Original post http://blogs.warwick.ac.uk/simongates/entry/new_test_can/ 2 May 2015
A story in several UK papers including the Telegraph suggests that a test measuring telomere length can predict who will develop cancer “up to 13 years” before it appears. Some of the re-postings have (seemingly by a process of Chinese whispers) elaborated this into “A test that can predict with 100 per cent accuracy whether someone will develop cancer up to 13 years in the future has been devised by scientists” (New Zealand Herald) – which sounds pretty unlikely.
What they are talking about is this study, which analysed telomere lengths in a cohort of people, some of whom developed cancer.
It’s hard to know where to start with this. there are two levels of nonsense going on here; the media hype, which has very little to do with the results of the study, and the study itself, which seems to come to conclusions that are way beyond what the data suggest, through a combination of over-reliance on sgnificance testing, poor methodology and wishful thinking. I’ll leave the media hype to one side, as it’s well-established that reporting of studies often bears little relation to what the study actually did; in this case, there was no “test” and no “100% accuracy”. But what about what the researchers really found out, or thought they did?
The paper makes two major claims:
1. “Age-related BTL attrition was faster in cancer cases pre-diagnosis than in cancer-free participants” (that’s verbatim from their abstract);
2. “all participants had similar age-adjusted BTL 8–14 years pre-diagnosis, followed by decelerated attrition in cancer cases resulting in longer BTL three and four years pre-diagnosis” (also vebatim from their abstract, edited to remove p-values).
They studied a cohort of 579 initially cancer-free US veterans who were followed up annually between 1999 and 2012, with blood being taken 1-4 times from each participant. About half had only one or two blood samples, so there isn’t much in the way of within-patient comparisons of telomere length over time. Telomere length was measured from these blood samples (this was some kind of average, but I’ll assume intra-individual variation isn’t important).

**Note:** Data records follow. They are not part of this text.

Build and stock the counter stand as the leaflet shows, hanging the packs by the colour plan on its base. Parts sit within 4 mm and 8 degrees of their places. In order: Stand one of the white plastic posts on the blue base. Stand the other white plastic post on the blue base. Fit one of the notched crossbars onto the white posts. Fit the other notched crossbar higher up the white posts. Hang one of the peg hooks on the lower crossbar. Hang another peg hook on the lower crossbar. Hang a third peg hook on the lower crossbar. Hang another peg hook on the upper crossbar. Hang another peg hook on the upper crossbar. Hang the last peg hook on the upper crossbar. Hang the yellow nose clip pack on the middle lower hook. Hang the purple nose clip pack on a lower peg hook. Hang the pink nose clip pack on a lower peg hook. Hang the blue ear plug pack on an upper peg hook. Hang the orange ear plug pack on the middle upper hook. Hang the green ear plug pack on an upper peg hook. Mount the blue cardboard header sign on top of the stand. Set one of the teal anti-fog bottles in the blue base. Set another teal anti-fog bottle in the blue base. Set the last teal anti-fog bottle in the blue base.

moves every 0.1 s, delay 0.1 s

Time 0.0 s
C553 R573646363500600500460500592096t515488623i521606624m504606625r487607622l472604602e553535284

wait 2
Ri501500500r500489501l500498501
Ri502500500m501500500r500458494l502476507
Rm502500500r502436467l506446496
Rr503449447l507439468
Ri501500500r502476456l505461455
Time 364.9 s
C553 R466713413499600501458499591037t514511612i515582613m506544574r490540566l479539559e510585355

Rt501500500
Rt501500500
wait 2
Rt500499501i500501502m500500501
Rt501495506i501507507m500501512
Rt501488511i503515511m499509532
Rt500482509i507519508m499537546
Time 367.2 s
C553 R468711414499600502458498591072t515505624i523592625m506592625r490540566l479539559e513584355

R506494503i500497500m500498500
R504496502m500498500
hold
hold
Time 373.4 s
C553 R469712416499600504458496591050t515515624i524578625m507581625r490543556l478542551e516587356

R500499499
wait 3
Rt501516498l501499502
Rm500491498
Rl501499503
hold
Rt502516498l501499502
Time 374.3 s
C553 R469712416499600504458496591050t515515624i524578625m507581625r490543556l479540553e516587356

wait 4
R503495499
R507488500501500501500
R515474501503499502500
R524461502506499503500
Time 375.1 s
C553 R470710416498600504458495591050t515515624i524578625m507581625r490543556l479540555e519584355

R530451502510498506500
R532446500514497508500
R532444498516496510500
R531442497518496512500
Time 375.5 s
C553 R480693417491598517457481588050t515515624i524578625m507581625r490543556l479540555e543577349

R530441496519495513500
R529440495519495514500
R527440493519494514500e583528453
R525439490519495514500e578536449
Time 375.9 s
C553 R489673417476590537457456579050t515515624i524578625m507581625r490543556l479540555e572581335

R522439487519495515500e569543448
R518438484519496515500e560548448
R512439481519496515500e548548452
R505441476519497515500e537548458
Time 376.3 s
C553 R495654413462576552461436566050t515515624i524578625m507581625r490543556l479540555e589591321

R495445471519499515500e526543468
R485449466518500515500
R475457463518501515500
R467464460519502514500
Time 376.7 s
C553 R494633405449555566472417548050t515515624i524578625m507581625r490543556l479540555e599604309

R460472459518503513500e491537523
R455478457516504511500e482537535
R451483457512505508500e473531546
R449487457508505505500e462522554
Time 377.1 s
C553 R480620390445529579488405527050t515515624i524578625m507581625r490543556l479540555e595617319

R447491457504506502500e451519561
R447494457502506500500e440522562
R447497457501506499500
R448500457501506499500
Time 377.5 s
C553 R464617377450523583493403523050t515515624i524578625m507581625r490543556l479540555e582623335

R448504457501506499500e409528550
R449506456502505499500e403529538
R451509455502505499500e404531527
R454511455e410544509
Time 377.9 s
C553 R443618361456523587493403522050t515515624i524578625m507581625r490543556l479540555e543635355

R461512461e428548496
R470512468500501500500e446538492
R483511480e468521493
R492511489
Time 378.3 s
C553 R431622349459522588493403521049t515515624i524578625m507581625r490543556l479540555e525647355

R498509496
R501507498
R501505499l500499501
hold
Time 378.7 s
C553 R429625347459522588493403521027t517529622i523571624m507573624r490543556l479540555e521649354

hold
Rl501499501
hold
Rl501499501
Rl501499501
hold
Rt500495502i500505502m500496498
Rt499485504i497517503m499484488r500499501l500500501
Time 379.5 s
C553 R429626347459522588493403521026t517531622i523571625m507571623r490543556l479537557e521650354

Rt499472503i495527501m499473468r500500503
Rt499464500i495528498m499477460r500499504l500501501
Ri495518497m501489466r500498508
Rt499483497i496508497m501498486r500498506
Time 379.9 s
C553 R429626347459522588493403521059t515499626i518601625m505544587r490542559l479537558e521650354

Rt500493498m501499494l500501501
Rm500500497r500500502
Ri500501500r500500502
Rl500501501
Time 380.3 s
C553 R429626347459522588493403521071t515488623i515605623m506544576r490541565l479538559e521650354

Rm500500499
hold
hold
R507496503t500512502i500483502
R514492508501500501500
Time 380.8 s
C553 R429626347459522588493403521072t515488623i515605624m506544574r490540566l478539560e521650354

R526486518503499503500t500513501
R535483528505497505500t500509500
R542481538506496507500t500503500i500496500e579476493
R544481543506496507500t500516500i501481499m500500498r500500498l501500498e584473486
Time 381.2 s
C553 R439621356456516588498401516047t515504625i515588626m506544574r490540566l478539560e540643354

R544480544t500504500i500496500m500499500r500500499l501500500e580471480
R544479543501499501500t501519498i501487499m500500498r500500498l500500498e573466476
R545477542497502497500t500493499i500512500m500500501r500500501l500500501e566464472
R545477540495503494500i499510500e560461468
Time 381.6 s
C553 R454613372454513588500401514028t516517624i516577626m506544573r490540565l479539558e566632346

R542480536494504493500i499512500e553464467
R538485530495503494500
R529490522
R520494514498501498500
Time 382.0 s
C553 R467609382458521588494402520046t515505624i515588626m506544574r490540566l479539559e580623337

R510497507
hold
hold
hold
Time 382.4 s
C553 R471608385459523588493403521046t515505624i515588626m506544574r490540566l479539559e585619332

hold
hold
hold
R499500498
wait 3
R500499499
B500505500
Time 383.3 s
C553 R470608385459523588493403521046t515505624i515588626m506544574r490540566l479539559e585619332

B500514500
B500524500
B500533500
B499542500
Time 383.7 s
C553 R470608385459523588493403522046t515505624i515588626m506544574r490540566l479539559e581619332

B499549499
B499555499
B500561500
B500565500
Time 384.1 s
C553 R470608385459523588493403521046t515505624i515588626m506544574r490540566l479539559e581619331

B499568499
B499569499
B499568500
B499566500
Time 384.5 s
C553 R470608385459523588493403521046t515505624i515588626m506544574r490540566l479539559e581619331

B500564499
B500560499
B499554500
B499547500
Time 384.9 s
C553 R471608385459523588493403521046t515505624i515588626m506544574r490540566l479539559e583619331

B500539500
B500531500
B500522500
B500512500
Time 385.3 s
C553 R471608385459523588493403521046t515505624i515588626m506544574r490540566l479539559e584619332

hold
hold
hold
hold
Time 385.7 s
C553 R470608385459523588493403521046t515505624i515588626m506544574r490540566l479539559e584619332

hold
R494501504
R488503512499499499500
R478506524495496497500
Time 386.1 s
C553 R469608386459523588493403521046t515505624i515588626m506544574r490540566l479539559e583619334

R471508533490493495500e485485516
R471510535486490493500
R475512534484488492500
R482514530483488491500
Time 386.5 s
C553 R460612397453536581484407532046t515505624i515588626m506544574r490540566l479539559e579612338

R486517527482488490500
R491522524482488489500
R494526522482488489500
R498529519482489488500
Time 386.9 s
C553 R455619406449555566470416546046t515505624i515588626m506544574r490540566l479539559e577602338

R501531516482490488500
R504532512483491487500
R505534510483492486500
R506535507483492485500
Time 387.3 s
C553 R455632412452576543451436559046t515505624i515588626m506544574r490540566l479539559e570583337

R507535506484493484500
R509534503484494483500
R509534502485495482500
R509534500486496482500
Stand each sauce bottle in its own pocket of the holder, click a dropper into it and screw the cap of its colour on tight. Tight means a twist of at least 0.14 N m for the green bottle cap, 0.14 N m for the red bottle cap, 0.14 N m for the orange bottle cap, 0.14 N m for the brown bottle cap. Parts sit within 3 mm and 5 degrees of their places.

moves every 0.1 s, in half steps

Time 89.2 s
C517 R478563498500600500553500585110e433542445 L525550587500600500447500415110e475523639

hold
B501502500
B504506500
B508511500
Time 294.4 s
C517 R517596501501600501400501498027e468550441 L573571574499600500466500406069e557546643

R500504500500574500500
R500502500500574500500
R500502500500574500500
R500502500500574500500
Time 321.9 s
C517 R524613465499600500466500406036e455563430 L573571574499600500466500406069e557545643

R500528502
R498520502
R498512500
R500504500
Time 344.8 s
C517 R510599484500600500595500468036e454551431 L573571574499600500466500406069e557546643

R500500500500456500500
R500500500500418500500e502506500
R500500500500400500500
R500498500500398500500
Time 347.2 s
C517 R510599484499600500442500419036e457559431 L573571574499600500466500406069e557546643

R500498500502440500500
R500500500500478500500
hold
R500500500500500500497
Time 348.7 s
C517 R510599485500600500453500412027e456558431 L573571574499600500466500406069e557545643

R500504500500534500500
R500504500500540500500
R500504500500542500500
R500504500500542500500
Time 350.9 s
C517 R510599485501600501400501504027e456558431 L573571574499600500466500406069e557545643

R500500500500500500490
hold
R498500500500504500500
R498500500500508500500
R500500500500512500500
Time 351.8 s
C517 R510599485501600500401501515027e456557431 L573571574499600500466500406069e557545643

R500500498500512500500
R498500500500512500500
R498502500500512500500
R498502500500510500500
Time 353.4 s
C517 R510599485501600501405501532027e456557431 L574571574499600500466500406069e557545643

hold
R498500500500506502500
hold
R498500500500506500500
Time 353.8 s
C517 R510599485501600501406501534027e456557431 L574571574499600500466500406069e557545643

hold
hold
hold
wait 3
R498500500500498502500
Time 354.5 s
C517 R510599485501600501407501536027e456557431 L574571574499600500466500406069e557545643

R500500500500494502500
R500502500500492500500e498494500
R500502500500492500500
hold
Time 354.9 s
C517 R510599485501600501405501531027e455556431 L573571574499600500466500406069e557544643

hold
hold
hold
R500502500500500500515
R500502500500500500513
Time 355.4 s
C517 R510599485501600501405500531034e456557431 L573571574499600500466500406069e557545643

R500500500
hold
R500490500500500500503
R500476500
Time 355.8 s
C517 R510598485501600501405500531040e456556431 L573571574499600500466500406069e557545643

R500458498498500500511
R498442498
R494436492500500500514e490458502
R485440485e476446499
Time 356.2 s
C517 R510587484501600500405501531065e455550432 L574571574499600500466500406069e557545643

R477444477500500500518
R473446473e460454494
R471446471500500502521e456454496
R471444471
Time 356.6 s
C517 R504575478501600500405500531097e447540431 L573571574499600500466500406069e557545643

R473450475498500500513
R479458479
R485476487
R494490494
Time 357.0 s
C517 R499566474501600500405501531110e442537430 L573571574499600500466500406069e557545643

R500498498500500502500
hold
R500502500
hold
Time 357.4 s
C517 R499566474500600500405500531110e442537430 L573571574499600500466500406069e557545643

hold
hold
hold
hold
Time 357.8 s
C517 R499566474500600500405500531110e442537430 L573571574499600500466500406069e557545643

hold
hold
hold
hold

Figure 1 illustrates the first result:
The regression lines do look as though there is a steeper slope through the cancer group, and the interaction is “significant” (p-0.032 when unadjusted and p=0.017 adjusted) – but what is ignored in the interpretation is the enormous scatter around both of the regression lines. Without the lines on the graph you wouldn’t be able to tell whether there was any difference in the slopes. Additionally, as relatively few participants had multiple readings, it isn’t possible to do the analysis of comparing within-patient measures of change in telomere length, which might be less noisy. Instead we have an analysis of average telomere length at each age, with a changing set of patients. So, on this evidence, it is hard to imagine how this could ever be a useful test that would be any good for distinguishing people who will develop cancer from those who will not. The claim of a difference seems to come entirely from the “statistical significance” of the interaction.
The second claim, that in people who develop cancer BTL stops declining and reaches a plateau 3-4 years pre-diagnosis, derives from their Figure 2:
Again, the claim derives from the difference between the two lines being “statistically significant” at 3-5 years pre-diagnosis, and not elsewhere. But looking at the red line, it really doesn’t look like a steady decline, followed by a plateau in the last few years. If anything, the telomere length is high in the last few years, and the “significance” is caused by particularly low values in the cancer-free group in those years. I’m not sure that this plot is showing what they think it shows; the x-axis for the cancer group is years pre-diagnosis, but for the non-cancer group it is years pre-censoring, so it seems likely that the non-cancer group will be older at each point on the x axis. Diagnoses of cancer could happen at any time, whereas most censoring is likely to happen at or near the end of the study. If BTL declines with age, that could potentially produce this sort of effect. So I’m pretty unconvinced. The claim seems to result from looking primarily at “statistical significance” of comparisons at each time point, which seems to have trumped any sense-checking.